BOLI underwrites the cost of certain executive compensation.

Hemera Technologies/AbleStock.com/Getty Images

Many financial companies realize the value their executive and senior management contribute to the business’s ongoing profitability and performance. Whether a bank, credit union or brokerage firm has five employees or 55,000 employees, the concerns about business interruptions upon the death of a key employee exist. One way to mitigate this concern is through bank-owned life insurance policies on these key employees.

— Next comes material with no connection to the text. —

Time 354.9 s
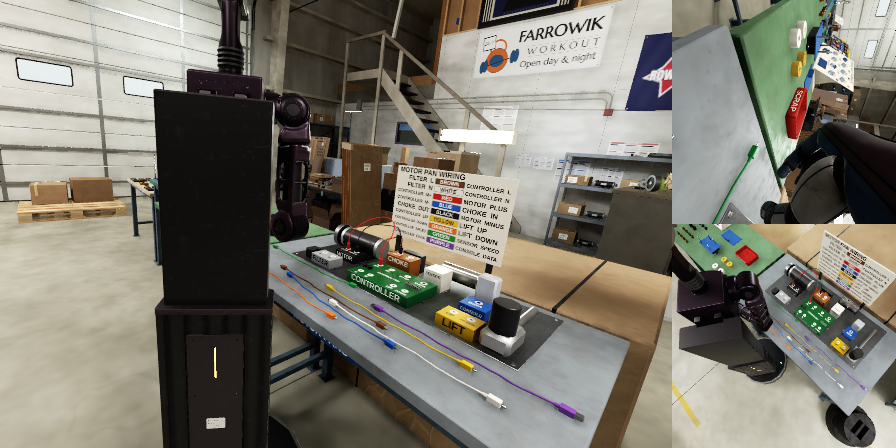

This insurance also allows companies to offset benefits paid to key employees.

Definition

Bank-owned life insurance refers to the whole life or permanent life insurance policies that financial institution employers purchase to insure the lives of key executives and reduce the financial impact of a key executive’s death on the institution. Only financial institutions -- banks, brokerage firms, mortgage lenders, credit unions -- offer bank-owned life insurance. The employee does nothing. The employer does everything -- writes the policy, owns the policy, makes the premium payments and serves as the policy’s beneficiary. BOLI is a company asset, not an employee benefit. However, in rare cases, a company may agree to split the BOLI policy’s death benefits, in a separate agreement called a split agreement, with the key executive’s estate.

Function

Although BOLIs operate distinctly apart from any benefit obligation created on behalf of the key executive, a financial institution may use BOLI to offset and recoup all or some of the cost of a key employee’s health and welfare benefits, retirement benefits and supplemental income. Unlike regular life insurance provided for the benefit of the employee, the employer does not pay taxes on bank-owned life insurance. Thus, BOLI helps employers mitigate the increasing costs of employee benefits.

SERP

One way that executive employees of financial institutions benefit from a BOLI policy is through a supplemental executive retirement plan. Although the use of separate split agreements may be rare, many financial institutions would not offer a SERP without the use of a BOLI to offset its cost. A supplemental executive retirement plan is a deferred compensation agreement in which a financial institution agrees to provide supplemental retirement income to its key executives and their families if the executives meet specific eligibility and vesting conditions. The BOLI’s cash value funds the SERP.

Non-Financial Corporations

Only financial institutions can take advantage of bank-owned life insurance, hence the name. Financial institutions have characteristics that make them very different from non-financial corporations. However, BOLI does have a sister offering with different rules and requirements: corporate-owned life insurance, which non-financial companies may utilize to cover their key executives.